Recent innovations improve the performance of CGNAT with high-speed log generation of individual security events. They are independently controlled for firewall policy, DDoS, IP intelligence, port misuse, protocol inspection, traffic intelligence, and NAT and log destinations and publishers consistent with the BIG-IP high speed logging framework. The ability to customize firewall and NAT log fields reduces the cost to generate, transmit, parse, and store log messages, increasing performance by only logging necessary fields while maintaining subscriber information for firewall and NAT logs.

BIG-IP CGNAT can scale to support the generation of millions of logging records and export them to a system logging server.
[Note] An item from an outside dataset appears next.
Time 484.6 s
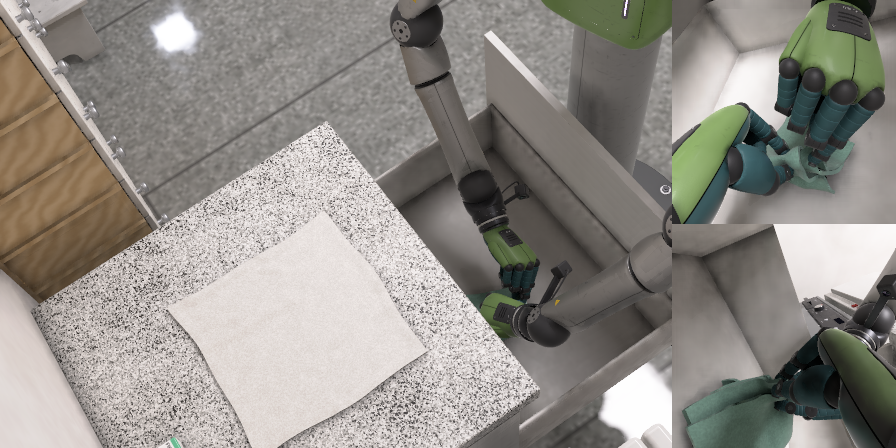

It can also provide load balancing and UDP. Flexible options support a wide range of log collectors which include log rate limiting, UDP and TCP transport, load balancing and replication options, and Syslog, IPFIX, Splunk, and ArcSight formats.

6. NFV- and container-ready

BIG-IP CGNAT can be deployed in high performance hardware, or in software as a VNF (BIG-IP Virtual Edition), as part of F5’s packaged NFV S/Gi-LAN, Gi Firewall, or CGNAT solution, or as a CNF. F5 can help your transition to cloud- and software-defined architectures with virtual application delivery platforms that provide an agile, flexible, and efficient way to deploy advanced application and security services. Deployment in software increases agility and achieves automation and orchestration in cloud architectures.

Using these solutions as part of the F5 NFV Packaged Solution for Gi Firewall, S/Gi LAN, or CGNAT simplifies purchasing, deployment, and management with the aid of the F5 VNF Manager. Packages are purchased on a 5, 10, or 50 Gbps basis, and you can leverage the “Use-Before-Buy” option as traffic volumes for the service increase. Click here to access the NFV Packaged Solutions overview and learn more about this option.

SmartNIC offload for BIG-IP VE: Boost CGNAT Performance and Lower TCO

When performing CGNAT, there are two primary functions that require significant compute power: executing the actual translation from one IP address to another and logging that translation—as required by the U.S. Communications Assistance for Law Enforcement Act (CALEA).  SmartNICs are the latest addition to the Network Interface Card (NIC) family and can provide a solution for virtual (VNF) CGNAT deployments.

Boasting onboard programmable components such as FPGAs, NPUs, or SoCs, SmartNICs can perform user-specified networking functions on behalf of the applications or servers they’re connected to, alleviating strain on CPU resources and significantly improving performance. By offloading CGNAT functionality from an F5 BIG-IP VE to an Intel FPGA PAC N3000 SmartNIC, the total system throughput can be improved by around 30%. More importantly, the BIG-IP VE’s CPU utilization can also be reduced by approximately 80%—helping to prevent the VE from becoming overloaded! See the BIG-IP VE for SmartNICs overview for more information. 

Conclusion

CGNAT has proven to be an indispensable tool for supporting transitions to IPv6 and continues to prove its worth in today’s network by helping to scale and secure networks. For service providers who want to optimize their network scalability for IPv6, IoT and 5G, BIG-IP CGNAT provides a seamless and secure IP address strategy as part of a suite of consolidated network functions.